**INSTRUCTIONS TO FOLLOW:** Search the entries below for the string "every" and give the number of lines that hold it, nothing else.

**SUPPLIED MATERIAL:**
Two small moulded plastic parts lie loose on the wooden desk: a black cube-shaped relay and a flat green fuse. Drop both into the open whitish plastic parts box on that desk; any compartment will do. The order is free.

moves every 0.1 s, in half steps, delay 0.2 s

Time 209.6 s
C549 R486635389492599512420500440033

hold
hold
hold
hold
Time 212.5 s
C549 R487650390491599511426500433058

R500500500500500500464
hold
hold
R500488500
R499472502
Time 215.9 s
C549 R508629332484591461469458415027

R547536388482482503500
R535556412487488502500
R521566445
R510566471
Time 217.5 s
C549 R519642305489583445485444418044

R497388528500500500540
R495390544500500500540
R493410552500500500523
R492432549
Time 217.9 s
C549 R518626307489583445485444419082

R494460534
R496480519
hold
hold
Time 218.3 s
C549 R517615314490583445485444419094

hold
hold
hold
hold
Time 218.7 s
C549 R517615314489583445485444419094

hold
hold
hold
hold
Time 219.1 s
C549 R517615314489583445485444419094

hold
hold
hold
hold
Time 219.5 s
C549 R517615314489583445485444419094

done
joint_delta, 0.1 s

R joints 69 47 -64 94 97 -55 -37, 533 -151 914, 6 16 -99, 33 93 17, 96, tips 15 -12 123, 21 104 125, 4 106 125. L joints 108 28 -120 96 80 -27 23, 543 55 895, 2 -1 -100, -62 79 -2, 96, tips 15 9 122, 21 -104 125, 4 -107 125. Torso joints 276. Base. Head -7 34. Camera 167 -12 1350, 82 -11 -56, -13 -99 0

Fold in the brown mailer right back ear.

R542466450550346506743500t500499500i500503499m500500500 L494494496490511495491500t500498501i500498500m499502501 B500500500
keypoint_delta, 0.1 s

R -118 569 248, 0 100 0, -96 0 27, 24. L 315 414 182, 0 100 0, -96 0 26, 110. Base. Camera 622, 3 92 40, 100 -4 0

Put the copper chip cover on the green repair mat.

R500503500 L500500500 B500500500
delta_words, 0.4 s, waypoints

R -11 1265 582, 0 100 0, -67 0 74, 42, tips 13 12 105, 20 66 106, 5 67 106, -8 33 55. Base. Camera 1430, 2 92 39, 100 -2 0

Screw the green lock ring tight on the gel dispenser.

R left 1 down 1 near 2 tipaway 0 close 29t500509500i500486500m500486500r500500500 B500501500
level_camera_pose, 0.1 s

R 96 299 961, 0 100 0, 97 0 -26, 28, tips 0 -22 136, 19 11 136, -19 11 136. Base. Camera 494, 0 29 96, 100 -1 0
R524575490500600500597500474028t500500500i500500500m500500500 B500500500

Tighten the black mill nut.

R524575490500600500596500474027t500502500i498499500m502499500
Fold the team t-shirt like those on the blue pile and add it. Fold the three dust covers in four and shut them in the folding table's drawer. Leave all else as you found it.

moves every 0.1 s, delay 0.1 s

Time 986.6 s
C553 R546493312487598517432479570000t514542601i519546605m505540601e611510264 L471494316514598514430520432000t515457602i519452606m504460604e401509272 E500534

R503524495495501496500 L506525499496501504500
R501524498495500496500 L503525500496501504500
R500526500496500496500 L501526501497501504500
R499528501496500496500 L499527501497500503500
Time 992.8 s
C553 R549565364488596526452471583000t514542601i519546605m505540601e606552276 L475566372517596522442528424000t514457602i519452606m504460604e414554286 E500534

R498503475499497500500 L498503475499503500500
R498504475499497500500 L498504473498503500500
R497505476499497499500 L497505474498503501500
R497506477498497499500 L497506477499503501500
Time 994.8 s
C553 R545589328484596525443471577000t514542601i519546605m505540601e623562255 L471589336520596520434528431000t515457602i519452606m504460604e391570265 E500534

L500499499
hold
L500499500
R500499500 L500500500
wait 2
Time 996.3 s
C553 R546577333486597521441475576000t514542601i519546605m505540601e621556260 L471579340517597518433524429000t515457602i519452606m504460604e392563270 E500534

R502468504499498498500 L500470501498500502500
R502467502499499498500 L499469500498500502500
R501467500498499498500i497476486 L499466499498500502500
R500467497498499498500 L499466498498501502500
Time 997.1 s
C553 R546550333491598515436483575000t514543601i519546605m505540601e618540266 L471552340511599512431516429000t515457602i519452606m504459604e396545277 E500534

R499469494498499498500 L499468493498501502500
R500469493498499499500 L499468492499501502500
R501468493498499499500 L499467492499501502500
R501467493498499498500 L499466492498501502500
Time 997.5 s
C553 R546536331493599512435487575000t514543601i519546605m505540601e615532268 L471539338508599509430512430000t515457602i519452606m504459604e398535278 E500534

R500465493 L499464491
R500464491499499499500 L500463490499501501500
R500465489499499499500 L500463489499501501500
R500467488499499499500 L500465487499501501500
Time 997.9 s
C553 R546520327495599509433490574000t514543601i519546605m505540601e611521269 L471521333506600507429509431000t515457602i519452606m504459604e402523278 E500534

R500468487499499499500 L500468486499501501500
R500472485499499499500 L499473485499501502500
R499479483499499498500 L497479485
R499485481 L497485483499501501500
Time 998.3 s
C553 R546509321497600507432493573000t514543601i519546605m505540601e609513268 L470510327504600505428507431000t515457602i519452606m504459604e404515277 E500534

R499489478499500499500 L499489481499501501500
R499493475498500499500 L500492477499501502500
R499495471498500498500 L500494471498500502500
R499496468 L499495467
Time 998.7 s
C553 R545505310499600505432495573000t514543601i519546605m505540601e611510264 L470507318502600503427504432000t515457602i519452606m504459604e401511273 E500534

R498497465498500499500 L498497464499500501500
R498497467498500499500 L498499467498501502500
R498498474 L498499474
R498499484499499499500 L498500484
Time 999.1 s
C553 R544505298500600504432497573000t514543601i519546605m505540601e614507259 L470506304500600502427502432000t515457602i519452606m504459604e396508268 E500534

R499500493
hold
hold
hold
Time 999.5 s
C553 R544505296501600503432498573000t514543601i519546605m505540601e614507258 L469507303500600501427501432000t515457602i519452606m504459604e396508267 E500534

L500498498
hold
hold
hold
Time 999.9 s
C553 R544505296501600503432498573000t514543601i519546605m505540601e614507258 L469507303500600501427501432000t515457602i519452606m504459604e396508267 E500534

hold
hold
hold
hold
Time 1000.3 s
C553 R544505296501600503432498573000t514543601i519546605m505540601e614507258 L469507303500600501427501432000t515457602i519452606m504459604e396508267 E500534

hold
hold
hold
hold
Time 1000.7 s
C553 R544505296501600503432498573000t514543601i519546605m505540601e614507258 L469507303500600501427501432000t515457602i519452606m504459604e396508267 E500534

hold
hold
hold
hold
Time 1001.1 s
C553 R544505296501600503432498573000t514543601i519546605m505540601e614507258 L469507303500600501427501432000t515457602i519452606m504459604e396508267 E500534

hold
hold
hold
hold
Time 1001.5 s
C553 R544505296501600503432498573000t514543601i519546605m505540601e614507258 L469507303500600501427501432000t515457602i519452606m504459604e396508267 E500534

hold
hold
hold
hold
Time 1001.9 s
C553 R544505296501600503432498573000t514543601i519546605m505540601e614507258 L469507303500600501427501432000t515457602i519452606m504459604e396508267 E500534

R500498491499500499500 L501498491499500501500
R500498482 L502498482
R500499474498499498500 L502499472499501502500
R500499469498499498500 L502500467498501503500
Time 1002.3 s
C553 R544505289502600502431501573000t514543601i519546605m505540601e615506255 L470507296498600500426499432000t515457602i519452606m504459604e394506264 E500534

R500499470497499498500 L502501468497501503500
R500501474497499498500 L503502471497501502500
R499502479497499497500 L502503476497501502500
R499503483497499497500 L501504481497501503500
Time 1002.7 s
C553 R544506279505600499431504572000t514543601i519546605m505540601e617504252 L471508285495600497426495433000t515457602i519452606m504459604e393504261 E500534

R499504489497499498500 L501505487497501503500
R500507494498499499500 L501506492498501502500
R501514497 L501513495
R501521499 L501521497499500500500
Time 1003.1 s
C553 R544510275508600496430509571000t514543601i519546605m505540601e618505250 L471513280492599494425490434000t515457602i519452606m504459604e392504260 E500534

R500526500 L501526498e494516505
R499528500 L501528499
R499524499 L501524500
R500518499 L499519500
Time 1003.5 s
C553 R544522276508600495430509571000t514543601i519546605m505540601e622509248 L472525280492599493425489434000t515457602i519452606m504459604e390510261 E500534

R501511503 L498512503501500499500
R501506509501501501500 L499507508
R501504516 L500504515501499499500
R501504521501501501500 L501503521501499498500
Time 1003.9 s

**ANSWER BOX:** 2